Caveat about them being out of file handles. I recant my use of the
word 'healthy'.
> > (2) Nov01 21:34:54 CommSlave84 [Trunc chunk file work] >> Truncation of chunk file on target failed. TargetID: 38759; EntryID: 14D4-61804DD4-7B5; Error: Internal error
> > (2) Nov01 21:34:54 Worker13 [Trunc chunk file helper] >> Problems occurred during truncation of storage server chunk files. File: 14D4-61804DD4-7B5
> > (0) Nov01 21:34:54 Worker3 [make meta dir-entry] >> Failed to create link from: inodes/7/2A/87E0-61804F4D-7B5 To: dentries/35/5B/disposal/87E0-61804F4D-7B5 SysErr: File exists
> > (0) Nov01 21:34:54 Worker6 [InodeDirStore.cpp:128] >> Bug: Refusing to release the directory, its fileStore still has references! dirID: 87DD-61804F4D-7B5
> > (0) Nov01 21:34:54 Worker15 [PThread.cpp:99] >> Received a SIGSEGV. Trying to shut down...

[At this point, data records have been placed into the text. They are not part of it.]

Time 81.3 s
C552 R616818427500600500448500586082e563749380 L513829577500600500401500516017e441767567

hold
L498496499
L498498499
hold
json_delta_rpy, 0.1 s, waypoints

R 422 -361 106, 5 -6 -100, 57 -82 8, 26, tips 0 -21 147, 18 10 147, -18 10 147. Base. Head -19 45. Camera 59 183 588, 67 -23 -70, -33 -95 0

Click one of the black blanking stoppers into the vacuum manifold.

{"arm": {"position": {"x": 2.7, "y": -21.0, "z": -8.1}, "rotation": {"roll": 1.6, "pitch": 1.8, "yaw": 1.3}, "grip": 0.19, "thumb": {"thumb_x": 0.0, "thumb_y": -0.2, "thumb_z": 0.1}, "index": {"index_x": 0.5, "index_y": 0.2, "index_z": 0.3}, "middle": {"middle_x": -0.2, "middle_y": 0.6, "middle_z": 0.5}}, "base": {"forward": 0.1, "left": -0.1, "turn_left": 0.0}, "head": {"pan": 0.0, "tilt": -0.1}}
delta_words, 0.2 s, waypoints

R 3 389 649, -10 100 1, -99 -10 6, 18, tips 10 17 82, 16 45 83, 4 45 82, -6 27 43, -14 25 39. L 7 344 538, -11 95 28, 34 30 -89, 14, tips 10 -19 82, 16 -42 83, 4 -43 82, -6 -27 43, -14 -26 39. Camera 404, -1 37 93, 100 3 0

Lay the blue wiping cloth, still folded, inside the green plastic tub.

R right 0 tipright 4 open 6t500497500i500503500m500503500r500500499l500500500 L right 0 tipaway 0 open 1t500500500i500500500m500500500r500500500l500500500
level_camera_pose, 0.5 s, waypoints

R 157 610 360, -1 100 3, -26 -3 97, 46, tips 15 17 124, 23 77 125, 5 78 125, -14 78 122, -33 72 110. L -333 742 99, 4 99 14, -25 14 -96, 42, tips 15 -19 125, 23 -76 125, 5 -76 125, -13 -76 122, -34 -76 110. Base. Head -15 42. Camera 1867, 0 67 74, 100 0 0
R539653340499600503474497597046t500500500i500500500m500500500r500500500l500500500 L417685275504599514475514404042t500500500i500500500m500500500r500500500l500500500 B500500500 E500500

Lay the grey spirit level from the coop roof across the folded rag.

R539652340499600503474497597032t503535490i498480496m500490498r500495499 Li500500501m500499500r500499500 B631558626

I wonder if this is the only point I should focus on, or if also the
other messages discussed above are fatal enough, and more frequent, so
that I should try to debug those instead.
> This message exists for a much much longer time, since around 2012...
> What happens is that the in memory object reference count for a
> directory went to 0, but at the same time the directory still has
> objects (directory entries).
I don't have the picture on which levels are involved here. This is an
inconsinstency on the metadata server alone, right?
> I wonder if a simple reproducer would be to get the object IDs, in order
> to find the right disposal path and then
>
> - have a single file in a directory (client operation)
> - manually create a file with the right name in the right disposal path
> (server side operation)
> - open the file on a client (client)
> - unlink the file while it is hold open (client)
I need to read about those IDs and how they map to paths. Is the server
side the metadata one (/beegfs/meta/dentries)? Is there a document
with an overview these architecture details?
> ==> The unlink of the opened file should link it to the disposal dir,
> but that file already exists - should give the error message. If now
> dispoal and initial dir have only one file either of both dir-inodes
> might get the reference issue.
>
> My guess is that there is a dirInode object derefence, which should not
> be done if creating the hard link failed. And given how rarely an issue
> like that would happen, it _might_ be a really ancient issue.
Yes. Do you think that this is the only issue, though? Those storage
nodes running out of file descriptors look bad, IMHO, too. How many
bugs do we have at hand here?
> Not sure if this is going to help - I would try to figure out what is
> going on between the meta and storage targets - that is probably the
> main trigger of issues.
Yeah … I have some figuring out to do;-) But there is a trade-off to
do: I can invest a certain amount of time into recovering this and
hopefulling fixing BeeGFS to avoid such failure in future … but as long
as I do that, our cluster operation is stopped. I cann spend a month of
downtime on this and may have to setup a clean BeeGFS and get rid of
the old data.
If I could extract a minimal set of problematic data to debug later,
that would be nice, but a full backup of the BeeGFS is not happening.